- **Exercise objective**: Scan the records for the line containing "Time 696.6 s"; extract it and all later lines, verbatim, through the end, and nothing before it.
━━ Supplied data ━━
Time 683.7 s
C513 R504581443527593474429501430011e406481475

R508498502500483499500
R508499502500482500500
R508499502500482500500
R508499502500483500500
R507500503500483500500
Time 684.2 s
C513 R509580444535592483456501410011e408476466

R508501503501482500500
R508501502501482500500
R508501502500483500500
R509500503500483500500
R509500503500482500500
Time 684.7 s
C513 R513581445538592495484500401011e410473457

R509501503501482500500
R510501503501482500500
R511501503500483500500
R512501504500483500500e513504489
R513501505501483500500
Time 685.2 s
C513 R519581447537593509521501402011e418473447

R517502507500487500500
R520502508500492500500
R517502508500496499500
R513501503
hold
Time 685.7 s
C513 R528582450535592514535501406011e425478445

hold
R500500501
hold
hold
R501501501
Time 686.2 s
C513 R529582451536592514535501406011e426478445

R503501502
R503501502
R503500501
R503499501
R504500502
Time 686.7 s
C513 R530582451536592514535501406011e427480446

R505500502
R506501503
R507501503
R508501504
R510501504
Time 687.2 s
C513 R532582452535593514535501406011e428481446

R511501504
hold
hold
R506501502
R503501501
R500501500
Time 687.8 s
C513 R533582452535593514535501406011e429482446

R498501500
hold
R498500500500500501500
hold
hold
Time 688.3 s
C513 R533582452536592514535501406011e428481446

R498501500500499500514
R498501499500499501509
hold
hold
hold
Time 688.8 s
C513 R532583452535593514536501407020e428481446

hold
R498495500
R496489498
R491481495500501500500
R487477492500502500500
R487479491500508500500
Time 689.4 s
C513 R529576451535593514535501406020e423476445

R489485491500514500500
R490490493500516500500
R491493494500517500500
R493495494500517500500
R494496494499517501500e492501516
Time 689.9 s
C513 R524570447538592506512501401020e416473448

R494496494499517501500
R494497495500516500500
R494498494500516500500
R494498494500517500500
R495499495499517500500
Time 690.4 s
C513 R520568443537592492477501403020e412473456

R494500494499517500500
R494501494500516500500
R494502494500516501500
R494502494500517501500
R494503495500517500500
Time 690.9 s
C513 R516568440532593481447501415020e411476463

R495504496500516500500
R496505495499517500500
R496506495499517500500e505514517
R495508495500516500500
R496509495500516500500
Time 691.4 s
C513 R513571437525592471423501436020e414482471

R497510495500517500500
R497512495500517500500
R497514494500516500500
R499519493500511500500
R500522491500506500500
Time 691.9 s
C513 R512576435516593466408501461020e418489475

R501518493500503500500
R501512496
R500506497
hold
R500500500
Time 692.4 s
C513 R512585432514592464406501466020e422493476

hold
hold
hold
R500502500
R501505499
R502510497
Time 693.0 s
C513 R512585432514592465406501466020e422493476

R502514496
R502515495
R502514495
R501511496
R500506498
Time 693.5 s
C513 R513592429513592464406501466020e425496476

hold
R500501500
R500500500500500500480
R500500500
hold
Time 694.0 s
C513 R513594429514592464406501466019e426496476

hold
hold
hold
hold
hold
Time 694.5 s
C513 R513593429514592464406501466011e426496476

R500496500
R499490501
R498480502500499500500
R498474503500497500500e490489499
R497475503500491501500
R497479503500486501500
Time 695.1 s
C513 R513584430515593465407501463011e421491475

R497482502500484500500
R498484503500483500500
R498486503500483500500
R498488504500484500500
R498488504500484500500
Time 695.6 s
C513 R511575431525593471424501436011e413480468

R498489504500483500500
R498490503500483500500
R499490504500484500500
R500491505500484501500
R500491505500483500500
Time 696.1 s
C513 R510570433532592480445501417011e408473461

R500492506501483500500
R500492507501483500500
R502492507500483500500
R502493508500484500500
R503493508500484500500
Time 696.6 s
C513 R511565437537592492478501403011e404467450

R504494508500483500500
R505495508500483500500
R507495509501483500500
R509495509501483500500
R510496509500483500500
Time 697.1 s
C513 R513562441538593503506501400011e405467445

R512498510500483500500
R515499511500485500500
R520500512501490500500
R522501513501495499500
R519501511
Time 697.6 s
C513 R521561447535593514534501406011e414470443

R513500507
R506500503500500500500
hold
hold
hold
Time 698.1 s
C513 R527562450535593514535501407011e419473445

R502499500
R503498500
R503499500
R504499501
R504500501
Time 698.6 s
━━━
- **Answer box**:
Time 696.6 s
C513 R511565437537592492478501403011e404467450

R504494508500483500500
R505495508500483500500
R507495509501483500500
R509495509501483500500
R510496509500483500500
Time 697.1 s
C513 R513562441538593503506501400011e405467445

R512498510500483500500
R515499511500485500500
R520500512501490500500
R522501513501495499500
R519501511
Time 697.6 s
C513 R521561447535593514534501406011e414470443

R513500507
R506500503500500500500
hold
hold
hold
Time 698.1 s
C513 R527562450535593514535501407011e419473445

R502499500
R503498500
R503499500
R504499501
R504500501
Time 698.6 s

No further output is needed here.